Et les acteurs peinaient visiblement à les imposer… La scénographie d’Alain Lagarde bien réalisée, manque pourtant de clarté: le metteur en scène semble avoir eu en fait quelque difficulté à maîtriser ce grand espace où, dans le texte, l’action se passe dans une maison et à l’extérieur. Bref, cet enchaînement de courtes scènes ne retient pas vraiment l’attention. Mais comment s’emparer de cette dramaturgie où les phrases se répondent, d’une génération à une autre et arriver  à maîtriser un texte par moments virtuose mais lourd, avec de nombreux personnages comme dans une série, et complexe? Cela  relève d’une mission impossible. La volonté de casser le récit est un procédé déjà ancien mais ici les rapports entre les personnages manquent de profondeur. Et même s’il y a de belles images, ce spectacle trop long (deux heures) est vite ennuyeux et décevant. Nous avons connu Christophe Rauck, mieux inspiré. Vous êtes prévenu : évitez d’y emmener des lycéens ou des étudiants.
Mais, à vous de voir, cela vaut peut-être le coup d’aller jeter un œil (pour être informé) sur le travail de cette jeune dramaturge et scénariste peu connue chez nous mais confirmée en Grande-Bretagne.
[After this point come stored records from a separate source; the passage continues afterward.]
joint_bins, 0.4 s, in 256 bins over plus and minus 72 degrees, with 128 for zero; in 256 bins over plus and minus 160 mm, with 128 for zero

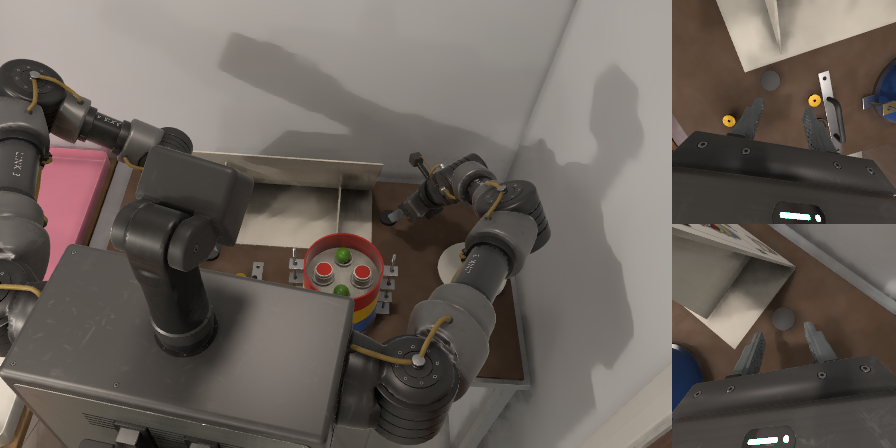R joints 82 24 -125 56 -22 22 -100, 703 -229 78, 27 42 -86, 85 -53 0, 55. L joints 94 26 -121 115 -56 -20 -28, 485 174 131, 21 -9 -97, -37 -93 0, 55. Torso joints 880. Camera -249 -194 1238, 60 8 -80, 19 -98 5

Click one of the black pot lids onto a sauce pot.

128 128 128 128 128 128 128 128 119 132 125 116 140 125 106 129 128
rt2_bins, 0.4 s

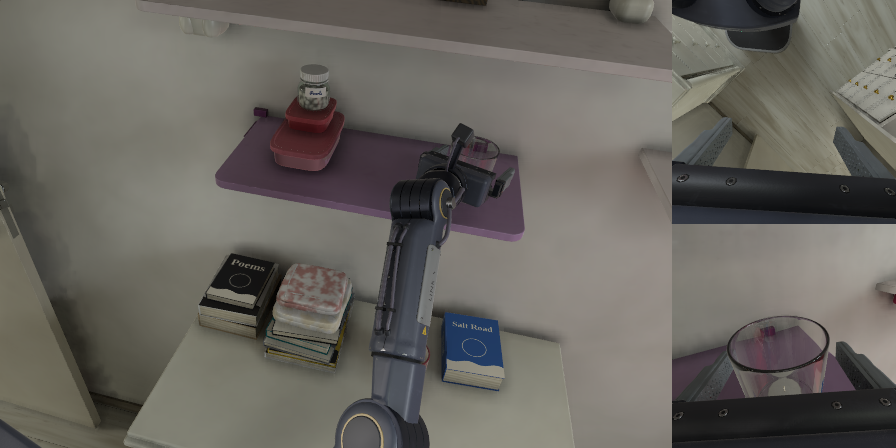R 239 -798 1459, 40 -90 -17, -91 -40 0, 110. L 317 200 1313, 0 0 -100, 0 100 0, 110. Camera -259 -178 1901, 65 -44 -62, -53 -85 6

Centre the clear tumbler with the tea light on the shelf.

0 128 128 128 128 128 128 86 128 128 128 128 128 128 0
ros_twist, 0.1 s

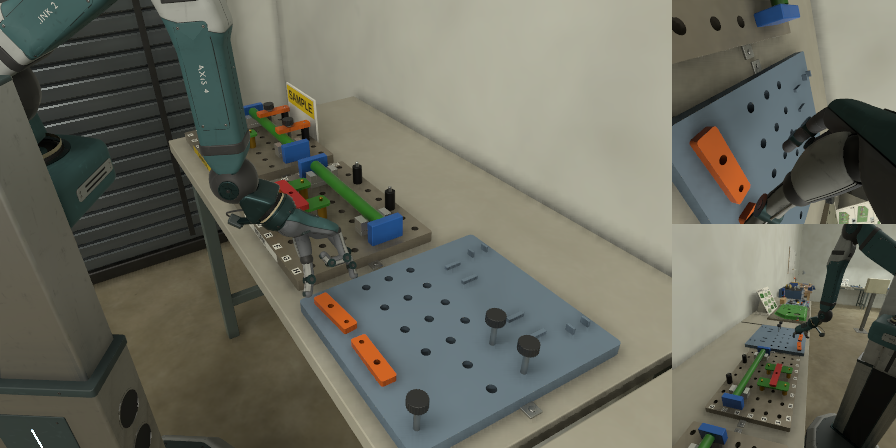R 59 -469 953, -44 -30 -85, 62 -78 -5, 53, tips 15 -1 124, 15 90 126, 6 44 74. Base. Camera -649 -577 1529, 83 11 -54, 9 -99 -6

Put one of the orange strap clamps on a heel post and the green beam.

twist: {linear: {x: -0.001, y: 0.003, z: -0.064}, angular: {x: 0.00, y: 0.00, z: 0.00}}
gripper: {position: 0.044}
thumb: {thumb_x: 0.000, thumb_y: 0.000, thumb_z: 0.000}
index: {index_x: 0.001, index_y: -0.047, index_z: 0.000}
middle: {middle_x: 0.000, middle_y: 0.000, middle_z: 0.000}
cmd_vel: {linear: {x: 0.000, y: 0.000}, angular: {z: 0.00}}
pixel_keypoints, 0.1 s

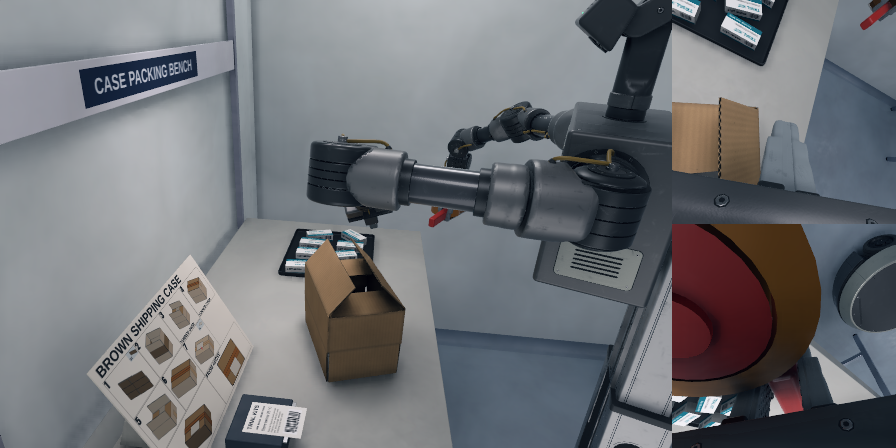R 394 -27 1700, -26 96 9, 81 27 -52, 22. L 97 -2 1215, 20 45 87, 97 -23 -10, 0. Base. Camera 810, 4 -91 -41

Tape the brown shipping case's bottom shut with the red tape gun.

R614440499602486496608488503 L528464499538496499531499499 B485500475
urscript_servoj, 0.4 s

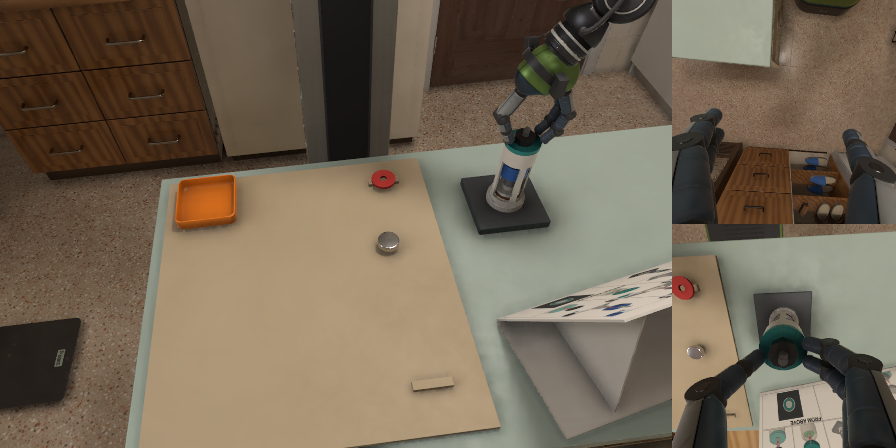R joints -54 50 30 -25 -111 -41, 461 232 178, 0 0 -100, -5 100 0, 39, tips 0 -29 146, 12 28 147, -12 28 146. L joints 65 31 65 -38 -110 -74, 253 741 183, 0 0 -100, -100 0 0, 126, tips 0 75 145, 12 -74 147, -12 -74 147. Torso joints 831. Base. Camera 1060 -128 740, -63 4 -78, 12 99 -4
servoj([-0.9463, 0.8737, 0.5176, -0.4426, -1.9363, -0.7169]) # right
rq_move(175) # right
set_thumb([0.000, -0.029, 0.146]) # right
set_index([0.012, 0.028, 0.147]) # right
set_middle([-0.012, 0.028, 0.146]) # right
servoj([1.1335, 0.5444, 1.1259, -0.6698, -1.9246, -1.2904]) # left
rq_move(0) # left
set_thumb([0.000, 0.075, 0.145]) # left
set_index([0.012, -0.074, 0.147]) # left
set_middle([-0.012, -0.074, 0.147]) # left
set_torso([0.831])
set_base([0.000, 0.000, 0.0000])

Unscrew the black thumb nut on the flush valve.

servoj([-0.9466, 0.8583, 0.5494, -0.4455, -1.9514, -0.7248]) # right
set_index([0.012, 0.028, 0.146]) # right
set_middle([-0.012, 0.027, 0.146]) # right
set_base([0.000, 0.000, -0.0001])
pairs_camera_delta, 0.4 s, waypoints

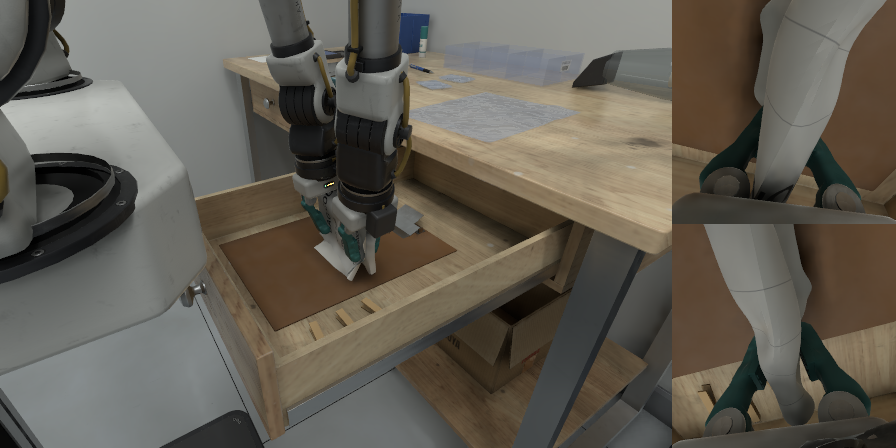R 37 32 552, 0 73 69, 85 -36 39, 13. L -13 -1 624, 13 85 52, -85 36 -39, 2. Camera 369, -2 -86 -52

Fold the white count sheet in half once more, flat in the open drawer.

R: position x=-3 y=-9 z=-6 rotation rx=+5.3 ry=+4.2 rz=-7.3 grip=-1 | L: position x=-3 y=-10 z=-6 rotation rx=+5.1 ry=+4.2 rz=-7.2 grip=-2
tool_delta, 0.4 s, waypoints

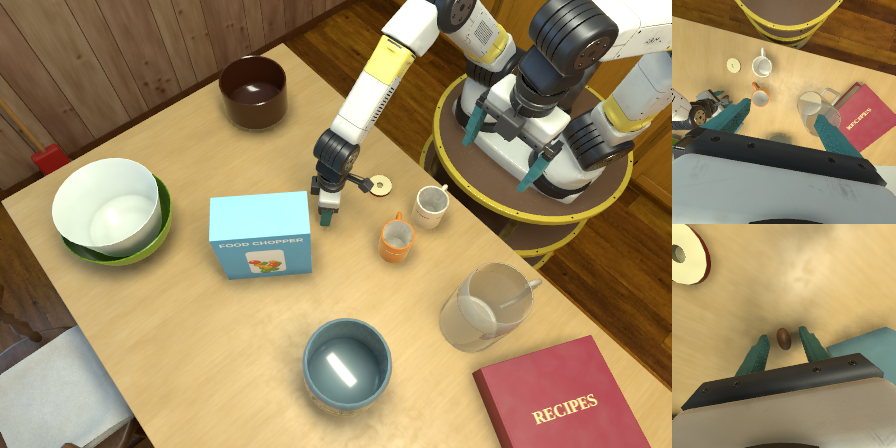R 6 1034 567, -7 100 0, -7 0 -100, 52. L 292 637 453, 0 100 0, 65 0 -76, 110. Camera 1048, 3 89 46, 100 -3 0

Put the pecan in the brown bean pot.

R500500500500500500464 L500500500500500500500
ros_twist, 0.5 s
Elle a reçu plusieurs prix et en 2018, pour Anatomie d’un suicide, le prix Susan Smith-Blackburn accordé à une écrivaine britannique…

Philippe du Vignal

Jusqu’au 19 avril, Théâtre Nanterre-Amandiers-Centre Dramatique National (Hauts-de Seine). T. : 01 46 14 70 00.

Du 15 au 23 mai, Théâtre National Populaire de Villeurbanne (Rhône).

La pièce a été traduite avec le soutien de la Maison Antoine Vitez, centre international de la traduction théâtral et est publiée en anglais chez Methuen Drama (2021).